Procédure judiciaire active. Aucun jugement n'a été rendu. La présomption d'innocence s'applique.
Edouard Philippe
Parti à l'époque : non renseigné
Présomption d'innocence : cette procédure est en cours. La personne concernée est présumée innocente jusqu'à une éventuelle condamnation définitive.
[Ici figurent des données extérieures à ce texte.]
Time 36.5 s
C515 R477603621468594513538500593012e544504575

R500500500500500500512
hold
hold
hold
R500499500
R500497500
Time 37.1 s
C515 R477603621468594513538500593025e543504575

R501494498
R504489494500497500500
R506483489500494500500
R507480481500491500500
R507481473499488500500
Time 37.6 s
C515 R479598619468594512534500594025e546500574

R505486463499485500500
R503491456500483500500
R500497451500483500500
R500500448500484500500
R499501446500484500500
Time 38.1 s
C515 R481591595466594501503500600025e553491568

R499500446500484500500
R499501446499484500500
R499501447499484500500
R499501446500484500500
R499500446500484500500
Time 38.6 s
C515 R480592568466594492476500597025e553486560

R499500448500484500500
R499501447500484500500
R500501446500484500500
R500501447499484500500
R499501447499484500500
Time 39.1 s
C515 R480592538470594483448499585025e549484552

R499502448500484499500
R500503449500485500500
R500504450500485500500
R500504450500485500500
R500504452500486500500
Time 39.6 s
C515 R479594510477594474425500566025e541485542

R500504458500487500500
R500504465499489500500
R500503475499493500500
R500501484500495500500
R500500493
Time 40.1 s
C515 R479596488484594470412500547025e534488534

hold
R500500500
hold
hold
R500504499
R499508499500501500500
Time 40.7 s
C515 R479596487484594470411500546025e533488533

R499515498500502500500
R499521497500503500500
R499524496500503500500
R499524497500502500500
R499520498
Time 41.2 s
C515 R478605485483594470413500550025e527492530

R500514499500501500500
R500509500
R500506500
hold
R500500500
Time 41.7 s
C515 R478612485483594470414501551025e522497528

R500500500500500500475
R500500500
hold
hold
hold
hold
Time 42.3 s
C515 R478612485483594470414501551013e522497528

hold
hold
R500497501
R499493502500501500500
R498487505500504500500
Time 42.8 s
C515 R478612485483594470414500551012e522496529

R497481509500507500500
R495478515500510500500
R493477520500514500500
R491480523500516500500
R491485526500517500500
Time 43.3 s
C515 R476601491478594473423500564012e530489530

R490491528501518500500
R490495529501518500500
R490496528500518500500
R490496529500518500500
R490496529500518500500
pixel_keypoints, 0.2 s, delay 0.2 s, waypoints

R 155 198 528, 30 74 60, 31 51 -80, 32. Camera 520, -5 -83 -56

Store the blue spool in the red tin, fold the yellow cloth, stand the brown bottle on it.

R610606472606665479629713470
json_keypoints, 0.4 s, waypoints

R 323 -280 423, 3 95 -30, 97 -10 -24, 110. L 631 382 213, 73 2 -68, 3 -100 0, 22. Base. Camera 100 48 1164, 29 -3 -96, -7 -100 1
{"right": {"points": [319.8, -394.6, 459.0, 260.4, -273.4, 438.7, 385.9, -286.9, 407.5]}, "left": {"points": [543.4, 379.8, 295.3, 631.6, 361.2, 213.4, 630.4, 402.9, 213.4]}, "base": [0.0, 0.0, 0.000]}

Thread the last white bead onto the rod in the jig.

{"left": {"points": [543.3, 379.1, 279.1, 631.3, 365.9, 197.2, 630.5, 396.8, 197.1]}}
Le Parquet national financier (PNF) a ouvert en 2024 une enquête préliminaire visant Édouard Philippe, maire du Havre et ancien Premier ministre, pour conflit d'intérêts illégal, favoritisme, détournement de fonds publics et harcèlement moral. L'enquête fait suite à une plainte déposée en septembre 2023 par une ancienne directrice générale adjointe de la communauté urbaine du Havre, agissant en lanceuse d'alerte. Les soupçons portent sur une convention pluriannuelle d'objectifs signée en juillet 2020 entre Édouard Philippe et Stéphanie de Bazelaire pour l'animation du « Le Havre Digital City », ainsi que sur les subventions publiques accordées à l'école 42 du Havre, propriété de Xavier Niel (2,154 millions d'euros pour l'association LH French Tech, seule candidate à l'appel à manifestation d'intérêt). Des perquisitions ont eu lieu à la mairie du Havre en avril 2024. En juin 2025, la lanceuse d'alerte s'est constituée partie civile auprès du doyen des juges d'instruction. À la suite des réquisitions du PNF du 7 mai 2026, une information judiciaire a été ouverte : un juge d'instruction enquête depuis le 19 mai 2026 sur les chefs de détournement de fonds publics, favoritisme, prise illégale d'intérêts et concussion. L'adjointe Stéphanie de Bazelaire et la directrice générale des services Claire-Sophie Tasias sont également visées. Aucune mise en examen n'est intervenue à ce stade ; Édouard Philippe conteste les accusations et affiche sa « sérénité ».